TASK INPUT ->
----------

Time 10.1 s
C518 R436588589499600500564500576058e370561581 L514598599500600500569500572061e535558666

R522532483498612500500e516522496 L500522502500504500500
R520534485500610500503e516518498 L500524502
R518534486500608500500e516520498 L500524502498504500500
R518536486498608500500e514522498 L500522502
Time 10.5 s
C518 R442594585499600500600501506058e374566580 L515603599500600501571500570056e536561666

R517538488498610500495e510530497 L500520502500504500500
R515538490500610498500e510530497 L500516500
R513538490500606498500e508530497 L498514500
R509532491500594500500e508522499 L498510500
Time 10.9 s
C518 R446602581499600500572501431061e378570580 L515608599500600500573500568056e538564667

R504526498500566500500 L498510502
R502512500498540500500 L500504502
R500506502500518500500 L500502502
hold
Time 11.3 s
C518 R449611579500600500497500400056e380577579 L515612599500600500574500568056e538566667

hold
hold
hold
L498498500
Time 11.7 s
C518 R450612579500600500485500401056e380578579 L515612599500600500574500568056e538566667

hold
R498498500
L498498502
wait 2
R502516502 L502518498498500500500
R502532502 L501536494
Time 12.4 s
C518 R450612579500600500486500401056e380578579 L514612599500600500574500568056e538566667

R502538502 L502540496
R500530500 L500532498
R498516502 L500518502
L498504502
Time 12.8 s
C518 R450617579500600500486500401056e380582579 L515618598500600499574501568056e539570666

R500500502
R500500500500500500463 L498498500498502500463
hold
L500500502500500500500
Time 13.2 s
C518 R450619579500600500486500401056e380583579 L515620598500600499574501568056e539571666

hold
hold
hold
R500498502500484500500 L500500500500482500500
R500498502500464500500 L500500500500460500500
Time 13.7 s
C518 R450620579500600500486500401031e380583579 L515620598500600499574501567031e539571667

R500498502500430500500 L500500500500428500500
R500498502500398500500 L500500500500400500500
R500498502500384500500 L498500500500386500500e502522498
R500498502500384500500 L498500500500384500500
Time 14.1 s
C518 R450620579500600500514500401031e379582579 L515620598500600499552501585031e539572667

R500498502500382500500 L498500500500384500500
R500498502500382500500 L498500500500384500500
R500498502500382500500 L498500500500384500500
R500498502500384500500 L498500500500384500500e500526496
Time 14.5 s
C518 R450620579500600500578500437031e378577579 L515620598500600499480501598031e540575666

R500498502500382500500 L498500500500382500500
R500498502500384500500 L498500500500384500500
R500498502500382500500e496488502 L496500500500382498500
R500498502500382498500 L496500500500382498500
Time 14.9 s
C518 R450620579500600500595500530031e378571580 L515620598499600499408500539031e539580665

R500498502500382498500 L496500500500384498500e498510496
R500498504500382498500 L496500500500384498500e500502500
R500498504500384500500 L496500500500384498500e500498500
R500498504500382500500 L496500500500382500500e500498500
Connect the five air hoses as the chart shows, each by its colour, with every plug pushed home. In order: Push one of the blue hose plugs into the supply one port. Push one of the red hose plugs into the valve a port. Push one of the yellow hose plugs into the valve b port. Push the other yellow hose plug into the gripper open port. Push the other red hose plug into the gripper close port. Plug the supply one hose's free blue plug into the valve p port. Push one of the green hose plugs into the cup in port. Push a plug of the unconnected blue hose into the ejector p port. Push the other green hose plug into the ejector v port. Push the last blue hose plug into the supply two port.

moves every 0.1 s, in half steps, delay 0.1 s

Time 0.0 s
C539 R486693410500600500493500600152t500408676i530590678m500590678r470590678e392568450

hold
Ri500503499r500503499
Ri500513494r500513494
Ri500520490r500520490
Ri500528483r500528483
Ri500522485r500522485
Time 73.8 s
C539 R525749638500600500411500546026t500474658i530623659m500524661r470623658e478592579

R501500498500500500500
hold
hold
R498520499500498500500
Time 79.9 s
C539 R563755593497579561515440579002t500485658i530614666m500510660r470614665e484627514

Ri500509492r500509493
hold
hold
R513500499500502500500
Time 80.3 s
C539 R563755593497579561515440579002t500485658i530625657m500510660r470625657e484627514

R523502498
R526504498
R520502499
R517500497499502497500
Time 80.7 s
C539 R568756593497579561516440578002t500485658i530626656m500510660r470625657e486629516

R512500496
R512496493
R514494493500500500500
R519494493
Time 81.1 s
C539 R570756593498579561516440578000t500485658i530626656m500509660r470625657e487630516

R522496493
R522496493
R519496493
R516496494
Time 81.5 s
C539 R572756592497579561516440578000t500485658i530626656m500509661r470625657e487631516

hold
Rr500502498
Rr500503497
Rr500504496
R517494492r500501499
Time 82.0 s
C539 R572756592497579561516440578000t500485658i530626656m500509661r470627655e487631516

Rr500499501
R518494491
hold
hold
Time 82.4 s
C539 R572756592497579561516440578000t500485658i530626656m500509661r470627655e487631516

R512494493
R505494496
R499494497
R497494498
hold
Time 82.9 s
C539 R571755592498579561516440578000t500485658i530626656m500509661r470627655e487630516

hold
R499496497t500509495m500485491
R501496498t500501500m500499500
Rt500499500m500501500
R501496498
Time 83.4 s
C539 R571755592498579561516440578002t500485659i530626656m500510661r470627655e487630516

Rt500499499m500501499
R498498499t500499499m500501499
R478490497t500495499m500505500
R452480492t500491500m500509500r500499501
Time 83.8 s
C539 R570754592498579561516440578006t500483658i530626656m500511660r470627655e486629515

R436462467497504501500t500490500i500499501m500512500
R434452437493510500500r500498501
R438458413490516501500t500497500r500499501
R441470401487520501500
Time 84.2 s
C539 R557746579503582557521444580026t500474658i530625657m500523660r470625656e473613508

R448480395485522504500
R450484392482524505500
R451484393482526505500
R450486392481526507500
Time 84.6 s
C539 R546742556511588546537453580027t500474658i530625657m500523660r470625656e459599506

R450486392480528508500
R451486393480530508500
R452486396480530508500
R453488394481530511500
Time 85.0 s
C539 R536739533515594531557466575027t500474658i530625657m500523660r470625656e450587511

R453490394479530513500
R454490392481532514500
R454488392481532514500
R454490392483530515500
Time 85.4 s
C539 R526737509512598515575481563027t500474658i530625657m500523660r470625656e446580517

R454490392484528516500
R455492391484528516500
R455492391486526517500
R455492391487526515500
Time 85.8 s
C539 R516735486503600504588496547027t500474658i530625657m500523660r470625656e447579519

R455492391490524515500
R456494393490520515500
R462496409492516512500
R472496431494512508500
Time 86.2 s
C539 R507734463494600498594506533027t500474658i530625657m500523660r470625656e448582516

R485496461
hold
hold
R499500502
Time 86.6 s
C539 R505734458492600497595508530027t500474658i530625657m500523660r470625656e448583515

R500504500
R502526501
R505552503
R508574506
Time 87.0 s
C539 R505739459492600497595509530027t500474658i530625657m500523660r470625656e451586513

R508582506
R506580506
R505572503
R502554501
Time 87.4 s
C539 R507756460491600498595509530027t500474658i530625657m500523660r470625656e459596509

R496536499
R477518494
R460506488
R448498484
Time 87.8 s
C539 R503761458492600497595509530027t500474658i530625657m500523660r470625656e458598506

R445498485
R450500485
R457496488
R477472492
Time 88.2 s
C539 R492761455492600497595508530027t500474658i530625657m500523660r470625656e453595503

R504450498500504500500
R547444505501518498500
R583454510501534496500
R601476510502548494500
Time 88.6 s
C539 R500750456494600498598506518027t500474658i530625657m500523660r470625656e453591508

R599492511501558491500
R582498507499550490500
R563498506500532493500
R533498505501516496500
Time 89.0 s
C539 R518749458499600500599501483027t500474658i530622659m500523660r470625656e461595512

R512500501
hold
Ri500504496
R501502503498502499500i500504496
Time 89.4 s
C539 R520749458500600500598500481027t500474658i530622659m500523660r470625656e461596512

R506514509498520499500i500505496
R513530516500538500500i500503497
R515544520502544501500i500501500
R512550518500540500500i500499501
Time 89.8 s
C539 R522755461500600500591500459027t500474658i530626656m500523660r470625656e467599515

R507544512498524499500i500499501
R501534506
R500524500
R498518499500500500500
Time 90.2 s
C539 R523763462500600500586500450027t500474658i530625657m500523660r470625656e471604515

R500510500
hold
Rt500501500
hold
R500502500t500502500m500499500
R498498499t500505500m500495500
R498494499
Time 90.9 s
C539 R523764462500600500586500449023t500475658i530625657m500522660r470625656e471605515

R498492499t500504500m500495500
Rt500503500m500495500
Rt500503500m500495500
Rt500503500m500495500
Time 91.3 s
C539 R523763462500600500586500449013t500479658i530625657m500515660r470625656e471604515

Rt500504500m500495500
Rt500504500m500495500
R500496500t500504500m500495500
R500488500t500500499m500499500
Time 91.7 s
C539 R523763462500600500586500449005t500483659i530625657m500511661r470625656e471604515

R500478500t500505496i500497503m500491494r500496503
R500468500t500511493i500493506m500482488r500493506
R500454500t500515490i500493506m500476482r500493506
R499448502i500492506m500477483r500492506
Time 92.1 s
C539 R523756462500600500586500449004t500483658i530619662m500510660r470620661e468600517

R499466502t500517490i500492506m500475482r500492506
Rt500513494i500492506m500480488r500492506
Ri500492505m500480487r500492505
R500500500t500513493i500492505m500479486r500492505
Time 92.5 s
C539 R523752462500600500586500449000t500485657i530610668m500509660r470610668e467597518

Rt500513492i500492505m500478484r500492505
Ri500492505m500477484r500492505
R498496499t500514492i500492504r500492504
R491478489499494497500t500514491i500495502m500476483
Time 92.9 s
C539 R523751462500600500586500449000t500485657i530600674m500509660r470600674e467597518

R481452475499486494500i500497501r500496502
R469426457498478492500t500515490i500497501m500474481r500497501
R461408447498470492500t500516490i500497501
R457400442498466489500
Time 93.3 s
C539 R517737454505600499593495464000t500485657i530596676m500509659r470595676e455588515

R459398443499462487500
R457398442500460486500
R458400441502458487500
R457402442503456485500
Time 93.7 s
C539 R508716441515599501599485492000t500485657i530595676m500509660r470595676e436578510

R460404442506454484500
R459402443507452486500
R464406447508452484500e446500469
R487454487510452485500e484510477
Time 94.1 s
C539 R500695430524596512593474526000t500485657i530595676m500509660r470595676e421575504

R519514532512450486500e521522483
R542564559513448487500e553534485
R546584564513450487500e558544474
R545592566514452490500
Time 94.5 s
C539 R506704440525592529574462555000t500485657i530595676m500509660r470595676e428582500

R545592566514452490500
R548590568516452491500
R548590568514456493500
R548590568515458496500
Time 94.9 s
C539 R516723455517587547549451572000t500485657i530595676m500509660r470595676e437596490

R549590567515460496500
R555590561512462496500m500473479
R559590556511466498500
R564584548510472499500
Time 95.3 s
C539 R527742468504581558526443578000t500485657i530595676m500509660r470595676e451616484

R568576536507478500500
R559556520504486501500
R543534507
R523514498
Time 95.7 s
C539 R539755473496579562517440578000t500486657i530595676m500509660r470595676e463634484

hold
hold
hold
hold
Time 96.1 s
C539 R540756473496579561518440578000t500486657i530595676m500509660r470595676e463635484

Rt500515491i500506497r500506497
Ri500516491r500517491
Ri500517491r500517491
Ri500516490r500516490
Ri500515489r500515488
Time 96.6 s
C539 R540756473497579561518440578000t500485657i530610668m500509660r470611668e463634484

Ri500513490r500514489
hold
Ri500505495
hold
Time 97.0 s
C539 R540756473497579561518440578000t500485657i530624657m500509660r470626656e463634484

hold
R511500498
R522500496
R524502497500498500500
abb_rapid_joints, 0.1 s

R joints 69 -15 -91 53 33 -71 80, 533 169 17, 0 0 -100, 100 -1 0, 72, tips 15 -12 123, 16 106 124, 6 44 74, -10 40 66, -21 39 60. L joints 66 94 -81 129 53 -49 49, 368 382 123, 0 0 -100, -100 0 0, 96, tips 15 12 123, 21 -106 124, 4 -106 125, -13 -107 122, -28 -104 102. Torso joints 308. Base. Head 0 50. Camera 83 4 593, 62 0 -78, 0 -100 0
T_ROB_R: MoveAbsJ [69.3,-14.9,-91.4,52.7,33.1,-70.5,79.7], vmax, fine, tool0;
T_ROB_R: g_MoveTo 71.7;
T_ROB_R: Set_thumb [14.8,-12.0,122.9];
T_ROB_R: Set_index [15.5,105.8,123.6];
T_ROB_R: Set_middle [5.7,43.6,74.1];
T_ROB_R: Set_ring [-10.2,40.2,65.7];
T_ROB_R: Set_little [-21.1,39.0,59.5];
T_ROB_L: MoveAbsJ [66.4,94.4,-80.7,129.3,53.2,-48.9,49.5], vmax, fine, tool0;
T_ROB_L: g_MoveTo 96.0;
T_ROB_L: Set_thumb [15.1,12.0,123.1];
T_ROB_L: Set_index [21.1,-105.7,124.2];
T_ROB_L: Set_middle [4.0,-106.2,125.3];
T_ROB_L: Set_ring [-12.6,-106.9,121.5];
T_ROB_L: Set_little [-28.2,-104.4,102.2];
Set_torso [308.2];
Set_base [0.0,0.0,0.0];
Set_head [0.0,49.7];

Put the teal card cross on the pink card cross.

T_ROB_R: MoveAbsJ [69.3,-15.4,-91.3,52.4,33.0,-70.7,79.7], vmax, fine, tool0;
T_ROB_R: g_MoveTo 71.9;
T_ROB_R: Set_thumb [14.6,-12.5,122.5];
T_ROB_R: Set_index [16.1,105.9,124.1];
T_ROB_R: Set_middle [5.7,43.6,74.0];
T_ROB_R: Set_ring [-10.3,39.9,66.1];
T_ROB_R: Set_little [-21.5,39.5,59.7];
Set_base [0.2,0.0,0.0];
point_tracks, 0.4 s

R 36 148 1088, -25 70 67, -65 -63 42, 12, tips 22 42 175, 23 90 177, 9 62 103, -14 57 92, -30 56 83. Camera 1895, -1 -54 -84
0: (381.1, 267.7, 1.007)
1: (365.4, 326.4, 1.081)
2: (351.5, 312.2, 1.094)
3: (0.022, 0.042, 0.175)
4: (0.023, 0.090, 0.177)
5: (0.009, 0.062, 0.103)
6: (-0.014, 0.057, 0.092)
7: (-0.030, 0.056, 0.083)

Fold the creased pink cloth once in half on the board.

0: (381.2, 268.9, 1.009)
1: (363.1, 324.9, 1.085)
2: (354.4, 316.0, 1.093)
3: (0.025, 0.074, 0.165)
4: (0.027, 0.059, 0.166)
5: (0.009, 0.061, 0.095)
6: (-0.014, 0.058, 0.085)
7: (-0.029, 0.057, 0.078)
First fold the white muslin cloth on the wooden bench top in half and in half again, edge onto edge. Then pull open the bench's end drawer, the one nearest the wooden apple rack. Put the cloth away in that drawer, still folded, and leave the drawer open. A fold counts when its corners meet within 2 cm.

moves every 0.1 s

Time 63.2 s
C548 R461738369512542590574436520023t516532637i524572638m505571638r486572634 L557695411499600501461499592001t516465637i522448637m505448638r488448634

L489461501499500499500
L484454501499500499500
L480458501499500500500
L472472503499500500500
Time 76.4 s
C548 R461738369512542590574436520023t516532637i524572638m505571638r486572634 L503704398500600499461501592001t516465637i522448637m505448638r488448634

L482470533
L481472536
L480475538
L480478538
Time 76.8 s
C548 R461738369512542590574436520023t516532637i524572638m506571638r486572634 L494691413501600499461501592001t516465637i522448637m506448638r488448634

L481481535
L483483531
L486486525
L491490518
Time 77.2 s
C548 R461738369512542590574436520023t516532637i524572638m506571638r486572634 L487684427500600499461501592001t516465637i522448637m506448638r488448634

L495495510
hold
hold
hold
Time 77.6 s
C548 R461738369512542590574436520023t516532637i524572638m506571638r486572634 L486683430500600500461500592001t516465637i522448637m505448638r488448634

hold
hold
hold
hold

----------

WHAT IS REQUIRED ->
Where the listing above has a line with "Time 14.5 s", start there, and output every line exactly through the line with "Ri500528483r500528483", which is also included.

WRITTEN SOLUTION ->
Time 14.5 s
C518 R450620579500600500578500437031e378577579 L515620598500600499480501598031e540575666

R500498502500382500500 L498500500500382500500
R500498502500384500500 L498500500500384500500
R500498502500382500500e496488502 L496500500500382498500
R500498502500382498500 L496500500500382498500
Time 14.9 s
C518 R450620579500600500595500530031e378571580 L515620598499600499408500539031e539580665

R500498502500382498500 L496500500500384498500e498510496
R500498504500382498500 L496500500500384498500e500502500
R500498504500384500500 L496500500500384498500e500498500
R500498504500382500500 L496500500500382500500e500498500
Connect the five air hoses as the chart shows, each by its colour, with every plug pushed home. In order: Push one of the blue hose plugs into the supply one port. Push one of the red hose plugs into the valve a port. Push one of the yellow hose plugs into the valve b port. Push the other yellow hose plug into the gripper open port. Push the other red hose plug into the gripper close port. Plug the supply one hose's free blue plug into the valve p port. Push one of the green hose plugs into the cup in port. Push a plug of the unconnected blue hose into the ejector p port. Push the other green hose plug into the ejector v port. Push the last blue hose plug into the supply two port.

moves every 0.1 s, in half steps, delay 0.1 s

Time 0.0 s
C539 R486693410500600500493500600152t500408676i530590678m500590678r470590678e392568450

hold
Ri500503499r500503499
Ri500513494r500513494
Ri500520490r500520490
Ri500528483r500528483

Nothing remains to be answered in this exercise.